これは・・・、昭和初期の日本史をちゃんと勉強した人にとっては当たり前のことかもしれませんが、とてもわかりやすく「いわゆるA級戦犯」と呼ばれた人たちのことを紹介し、当時の国際法で戦争犯罪人として裁かれるべき日本の政治家や軍人は誰一人いない!ということを書いています。
多くの人が入門書として薦めていますが、ぜひ読んでもらいたい一冊だと思います。
参考文献もたくさん紹介され、より正確な事実を調べてみたい方はそれらを参照するのが良いと思います。
主張の要点や主要トピックと感想を書いてみました。
1.東京裁判はマッカーサーが定めたチャーター、いわゆる事後法で戦争犯罪を勝手に規定したものに基づいて開催された。
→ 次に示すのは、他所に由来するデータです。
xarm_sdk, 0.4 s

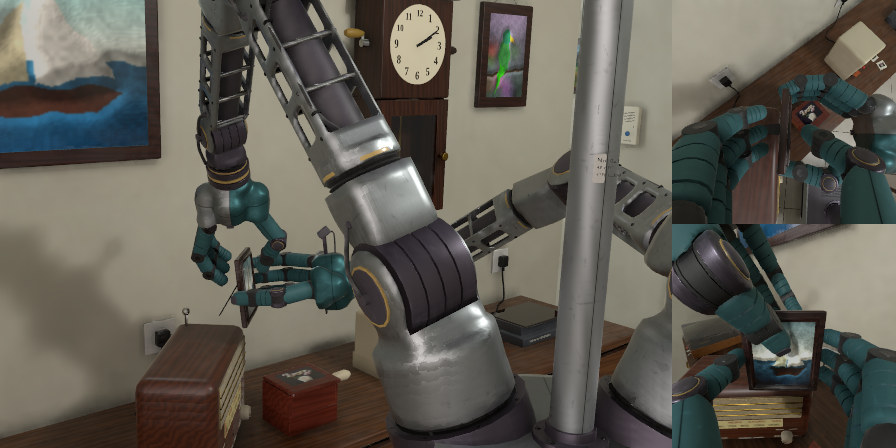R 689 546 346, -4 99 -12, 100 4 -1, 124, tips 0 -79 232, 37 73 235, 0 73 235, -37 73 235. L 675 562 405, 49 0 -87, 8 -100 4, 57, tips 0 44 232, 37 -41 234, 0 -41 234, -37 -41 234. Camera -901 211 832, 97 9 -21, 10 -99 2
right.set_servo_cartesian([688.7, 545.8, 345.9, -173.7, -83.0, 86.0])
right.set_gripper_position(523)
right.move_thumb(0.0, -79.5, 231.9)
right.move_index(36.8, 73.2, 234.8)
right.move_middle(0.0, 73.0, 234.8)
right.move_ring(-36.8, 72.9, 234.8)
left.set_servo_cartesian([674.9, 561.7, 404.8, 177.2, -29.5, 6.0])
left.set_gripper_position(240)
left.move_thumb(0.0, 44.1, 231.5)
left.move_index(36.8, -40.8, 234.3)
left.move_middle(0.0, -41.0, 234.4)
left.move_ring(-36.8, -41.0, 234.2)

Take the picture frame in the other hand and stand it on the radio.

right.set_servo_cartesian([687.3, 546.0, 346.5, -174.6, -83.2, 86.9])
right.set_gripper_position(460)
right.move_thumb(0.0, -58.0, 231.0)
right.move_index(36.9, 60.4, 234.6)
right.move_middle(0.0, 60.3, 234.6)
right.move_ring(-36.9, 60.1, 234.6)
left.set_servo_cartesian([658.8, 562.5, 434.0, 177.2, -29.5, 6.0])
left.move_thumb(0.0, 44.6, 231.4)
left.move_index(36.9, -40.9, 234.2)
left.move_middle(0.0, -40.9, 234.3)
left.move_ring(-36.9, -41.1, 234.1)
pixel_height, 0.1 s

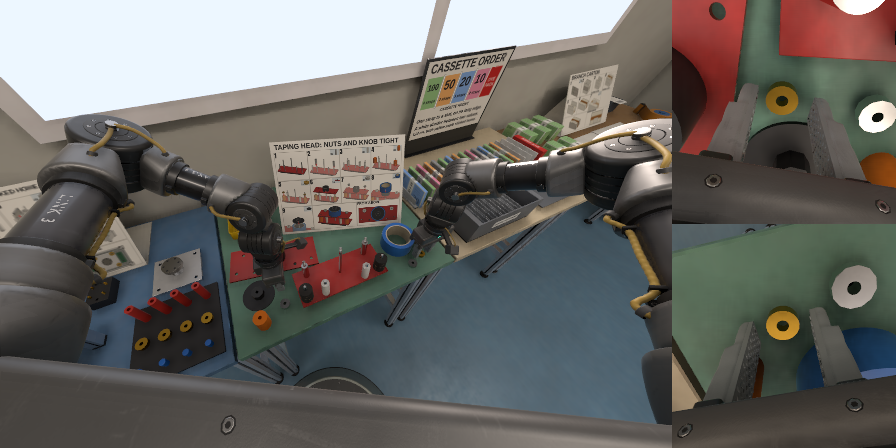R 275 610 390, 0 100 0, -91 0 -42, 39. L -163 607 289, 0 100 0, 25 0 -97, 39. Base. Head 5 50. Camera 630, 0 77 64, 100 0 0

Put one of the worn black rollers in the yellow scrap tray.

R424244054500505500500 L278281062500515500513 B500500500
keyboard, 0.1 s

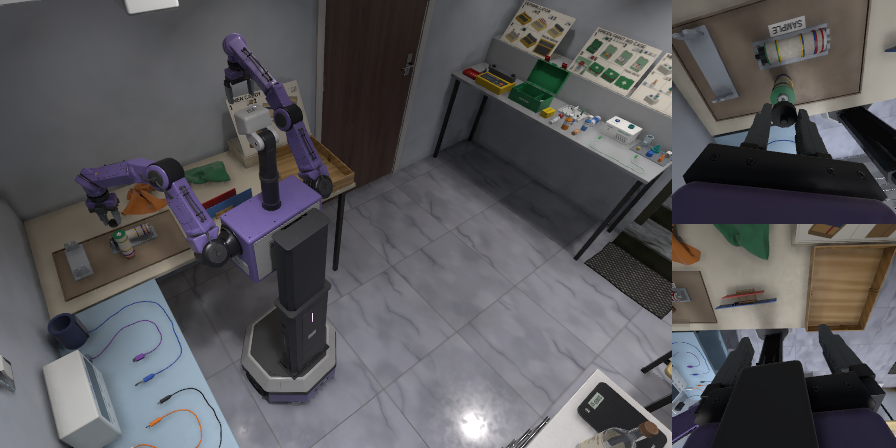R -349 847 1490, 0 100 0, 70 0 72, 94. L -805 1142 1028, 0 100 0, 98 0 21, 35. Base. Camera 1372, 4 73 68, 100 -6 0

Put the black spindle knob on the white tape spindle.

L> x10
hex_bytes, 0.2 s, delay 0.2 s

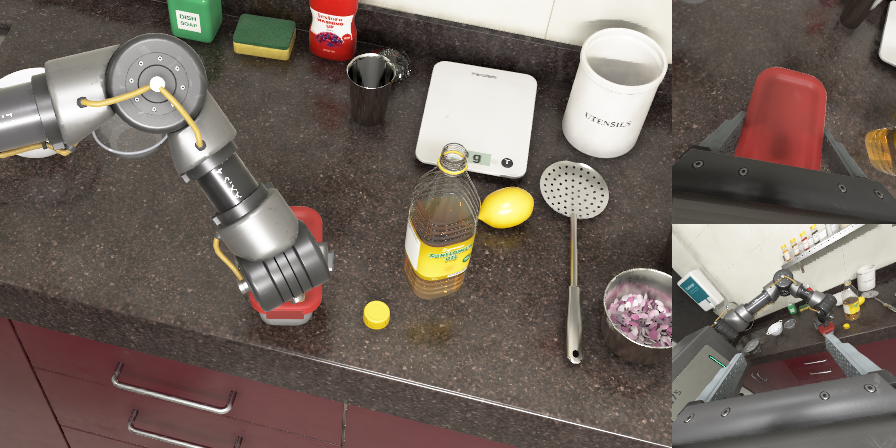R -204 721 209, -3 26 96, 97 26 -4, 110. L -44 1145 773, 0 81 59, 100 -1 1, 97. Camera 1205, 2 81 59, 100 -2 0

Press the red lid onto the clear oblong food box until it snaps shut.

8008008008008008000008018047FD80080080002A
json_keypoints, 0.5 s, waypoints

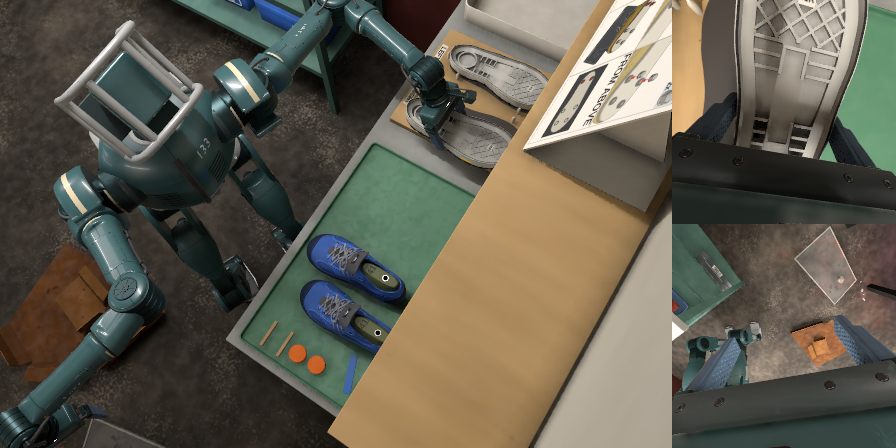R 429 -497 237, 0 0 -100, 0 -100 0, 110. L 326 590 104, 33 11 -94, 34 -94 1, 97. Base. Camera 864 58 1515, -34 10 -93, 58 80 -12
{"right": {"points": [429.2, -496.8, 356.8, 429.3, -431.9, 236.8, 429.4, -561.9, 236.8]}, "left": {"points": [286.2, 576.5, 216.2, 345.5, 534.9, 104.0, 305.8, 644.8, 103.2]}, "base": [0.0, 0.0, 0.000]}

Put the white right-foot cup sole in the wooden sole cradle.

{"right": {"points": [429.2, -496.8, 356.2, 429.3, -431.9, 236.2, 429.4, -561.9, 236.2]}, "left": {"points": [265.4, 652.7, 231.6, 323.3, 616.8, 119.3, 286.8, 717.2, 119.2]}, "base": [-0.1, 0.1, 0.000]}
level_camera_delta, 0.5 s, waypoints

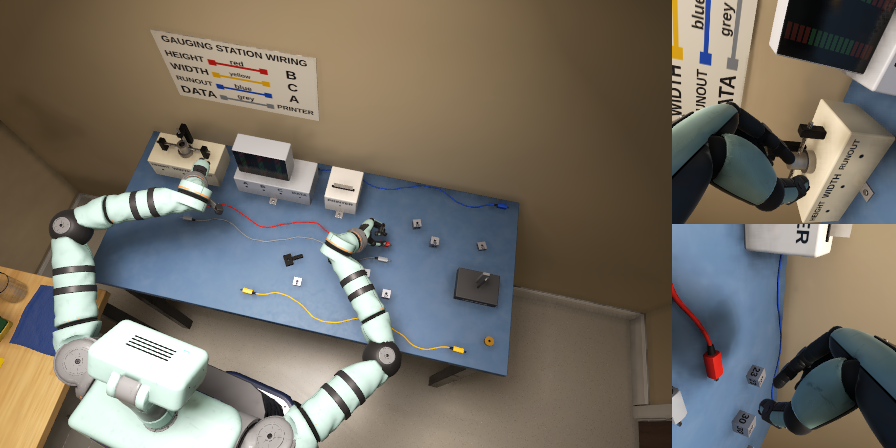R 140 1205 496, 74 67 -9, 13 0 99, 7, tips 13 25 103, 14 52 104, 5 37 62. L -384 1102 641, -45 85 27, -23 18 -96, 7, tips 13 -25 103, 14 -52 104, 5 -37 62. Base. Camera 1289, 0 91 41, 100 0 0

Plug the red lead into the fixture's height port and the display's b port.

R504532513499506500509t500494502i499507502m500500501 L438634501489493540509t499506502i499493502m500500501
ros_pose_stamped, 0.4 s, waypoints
事後法で裁くことなどできない。つまり、戦勝国によるリンチのようなものである。
2.人道的・道義的な問題はあるにせよ、戦争そのものは犯罪とされていない。それを犯罪とする法が存在しないから。ただし、WW'Tの反省から、「戦時国際法」で「交戦法規」が定められた。そこでは、戦闘に無関係な民間人の殺戮、不必要な苦痛を与える残虐兵器の使用、軍事目標以外の攻撃などを禁じている。これに基づけば、戦勝国のアメリカによる原爆投下はあきらかに「交戦法規」に違反していることが明確だといえるが、実際に裁かれたのは敗戦国のみ。
当時、戦犯とされた日本人たちが裁かれる法的根拠はない。
3.ヒトラーのような独裁者のイメージを持っている人も多い(と思う)東条英機内閣は、そもそも天皇の意思を受けて戦争を防ぐために組閣された内閣であり、本人も積極的に総理大臣になろうとする意思も野望もなかった。
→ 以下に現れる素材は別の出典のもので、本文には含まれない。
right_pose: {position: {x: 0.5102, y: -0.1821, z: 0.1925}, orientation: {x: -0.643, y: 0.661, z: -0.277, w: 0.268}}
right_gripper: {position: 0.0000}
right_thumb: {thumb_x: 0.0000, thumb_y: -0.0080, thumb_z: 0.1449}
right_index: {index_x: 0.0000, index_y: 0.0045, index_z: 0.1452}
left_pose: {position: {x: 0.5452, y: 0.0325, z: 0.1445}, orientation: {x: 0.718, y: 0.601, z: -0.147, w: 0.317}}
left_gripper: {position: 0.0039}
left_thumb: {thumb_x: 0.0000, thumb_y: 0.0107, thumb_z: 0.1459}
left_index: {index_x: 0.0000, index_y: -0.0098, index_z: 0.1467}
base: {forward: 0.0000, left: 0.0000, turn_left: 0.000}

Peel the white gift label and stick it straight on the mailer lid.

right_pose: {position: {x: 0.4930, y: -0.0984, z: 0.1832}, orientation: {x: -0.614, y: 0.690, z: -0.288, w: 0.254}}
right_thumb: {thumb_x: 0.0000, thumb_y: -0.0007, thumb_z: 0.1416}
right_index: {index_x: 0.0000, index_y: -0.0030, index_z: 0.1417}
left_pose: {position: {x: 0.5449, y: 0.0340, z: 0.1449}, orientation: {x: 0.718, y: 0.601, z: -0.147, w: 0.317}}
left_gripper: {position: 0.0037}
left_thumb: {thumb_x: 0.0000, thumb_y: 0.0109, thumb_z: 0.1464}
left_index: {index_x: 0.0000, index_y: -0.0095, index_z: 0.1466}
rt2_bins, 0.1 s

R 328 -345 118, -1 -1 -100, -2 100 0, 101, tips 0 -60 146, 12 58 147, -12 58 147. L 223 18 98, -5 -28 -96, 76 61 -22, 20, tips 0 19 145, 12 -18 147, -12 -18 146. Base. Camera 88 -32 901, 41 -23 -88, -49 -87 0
4.戦犯とされた政治家の多くも戦争を防ぐための努力や交渉を必死で続けていた。ただ、アメリカからは全面降伏を迫るに等しいハルノートを日本は突きつけられたため、開戦を避けることは非常に困難だった。
(おそらく、誰が内閣を担当していたとしても。。)
5.当時の国際法に従い、事実関係に基づく判決文を提示したのはインドのラダ・ビノード・パールという判事。
彼は法的根拠に基づかないこの裁判の前提を疑い、裁かれる理由のない政治家たちを全員無罪とした。
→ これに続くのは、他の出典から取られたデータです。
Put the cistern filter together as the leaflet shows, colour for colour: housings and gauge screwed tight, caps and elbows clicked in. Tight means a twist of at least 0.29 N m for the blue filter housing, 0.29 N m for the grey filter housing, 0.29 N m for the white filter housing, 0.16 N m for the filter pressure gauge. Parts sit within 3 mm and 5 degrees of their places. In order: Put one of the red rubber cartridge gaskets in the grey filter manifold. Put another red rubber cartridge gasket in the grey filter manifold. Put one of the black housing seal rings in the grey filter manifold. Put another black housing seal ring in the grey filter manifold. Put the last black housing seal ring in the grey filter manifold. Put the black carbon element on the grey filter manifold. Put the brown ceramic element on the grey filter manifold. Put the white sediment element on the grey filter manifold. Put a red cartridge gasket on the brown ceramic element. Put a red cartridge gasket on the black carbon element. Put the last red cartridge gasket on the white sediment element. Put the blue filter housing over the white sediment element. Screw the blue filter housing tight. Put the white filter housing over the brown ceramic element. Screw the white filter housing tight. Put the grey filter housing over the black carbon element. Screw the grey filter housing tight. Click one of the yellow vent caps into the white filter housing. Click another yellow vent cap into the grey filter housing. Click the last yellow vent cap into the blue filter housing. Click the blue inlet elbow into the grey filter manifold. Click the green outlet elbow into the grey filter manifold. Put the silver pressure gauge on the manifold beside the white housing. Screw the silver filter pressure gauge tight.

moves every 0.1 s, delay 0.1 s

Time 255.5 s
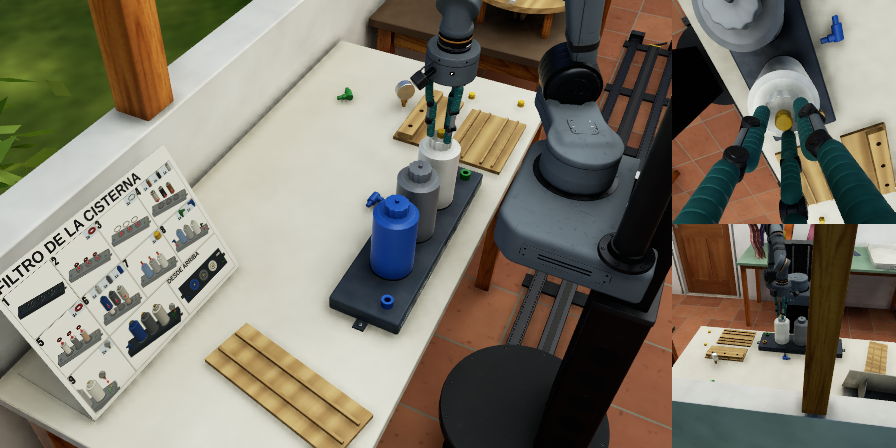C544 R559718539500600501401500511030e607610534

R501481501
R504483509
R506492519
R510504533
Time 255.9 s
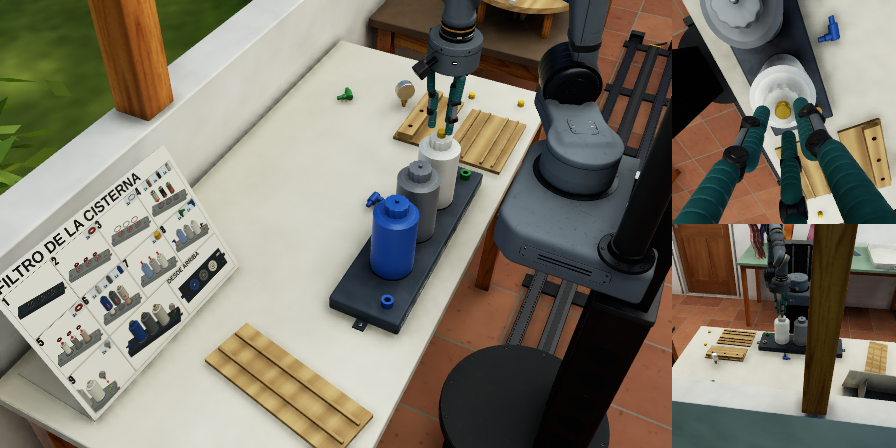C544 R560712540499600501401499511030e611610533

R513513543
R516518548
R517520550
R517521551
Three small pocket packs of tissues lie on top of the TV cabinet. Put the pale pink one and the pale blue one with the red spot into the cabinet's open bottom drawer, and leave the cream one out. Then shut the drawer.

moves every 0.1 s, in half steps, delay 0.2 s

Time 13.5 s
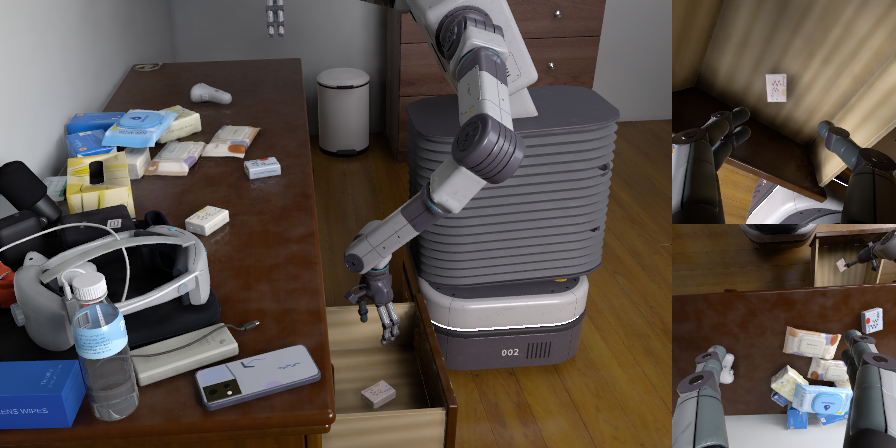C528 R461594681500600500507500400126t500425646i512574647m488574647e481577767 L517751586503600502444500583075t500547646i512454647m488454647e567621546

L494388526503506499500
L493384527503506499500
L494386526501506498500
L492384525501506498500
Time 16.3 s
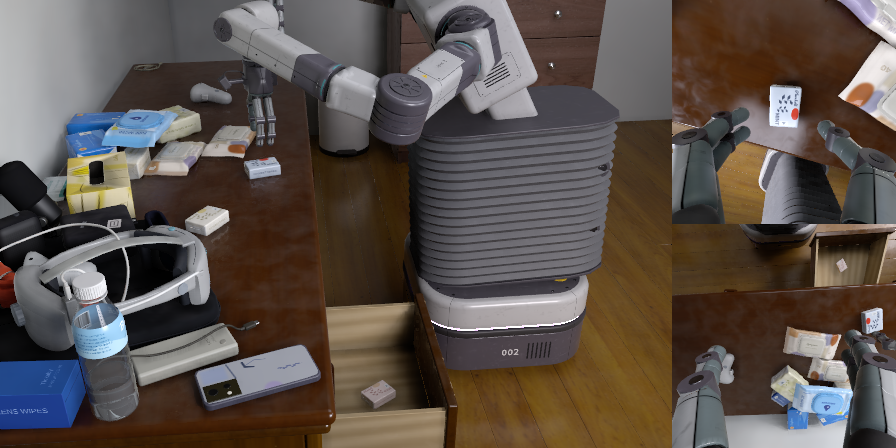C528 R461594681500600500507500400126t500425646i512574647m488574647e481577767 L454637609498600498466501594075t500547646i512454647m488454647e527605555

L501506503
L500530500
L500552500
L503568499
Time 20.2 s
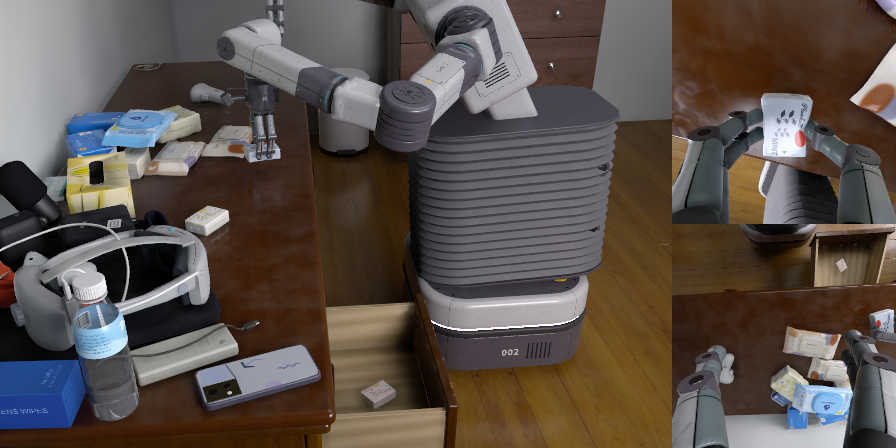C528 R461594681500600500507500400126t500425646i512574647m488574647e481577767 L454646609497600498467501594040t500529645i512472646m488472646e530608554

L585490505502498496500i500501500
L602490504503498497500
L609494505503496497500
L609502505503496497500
※ これは小林よしのり氏の解釈であるが、パール判事は欧米列強に武力対抗した日本を肯定していたかのような表現がある。しかし、実際にはパール判事は欧米諸国の帝国主義を真似た日本やバターン行進などの日本の所業をすべて肯定していたわけではなく、あくまで、第二次世界大戦前の世界にはそういった「過ち」を法で裁くことはできないとしていたにすぎない。パール判事が無抵抗運動で独立を勝ち取ったガンジーを尊敬していたという点からも、この解釈は裏付けられると思うが、本書からはパール判事が日本の侵略行為(と書くと語弊があるが)を全て肯定的に捕らえているかのような伝え方が感じられる。トーンの問題かと思うが、パール判事の態度を正確に伝えるのであれば、この点にもしっかり触れるべきであろう。
(*ガンジーへの尊敬の念は息子も証言しているし、「パール判事の日本無罪論」(田中正明著)の第一部にもそれに関係する記述が見られる。)
所感:
事実関係を正しく検証することの重要さを改めて感じると同時に、そういう歴史教育をしていないことのおかしさに憤りを覚えます。
(本当のことをいえば、本書すら鵜呑みせずにパール判事が調べたような資料を分析・理解するのが理想なのでしょうが。。)
著者の情報ソースが史実に忠実なものだということを信じて考えると、純粋に和平のことを考えて行動していた人が、冤罪で死刑にされたということがとても悲しいことに思えました。
その多くは、戦争を止められなかったことの政治的立場上の責任を感じていたために潔く死刑判決を受け入れたということですが、それが余計に残念ですね。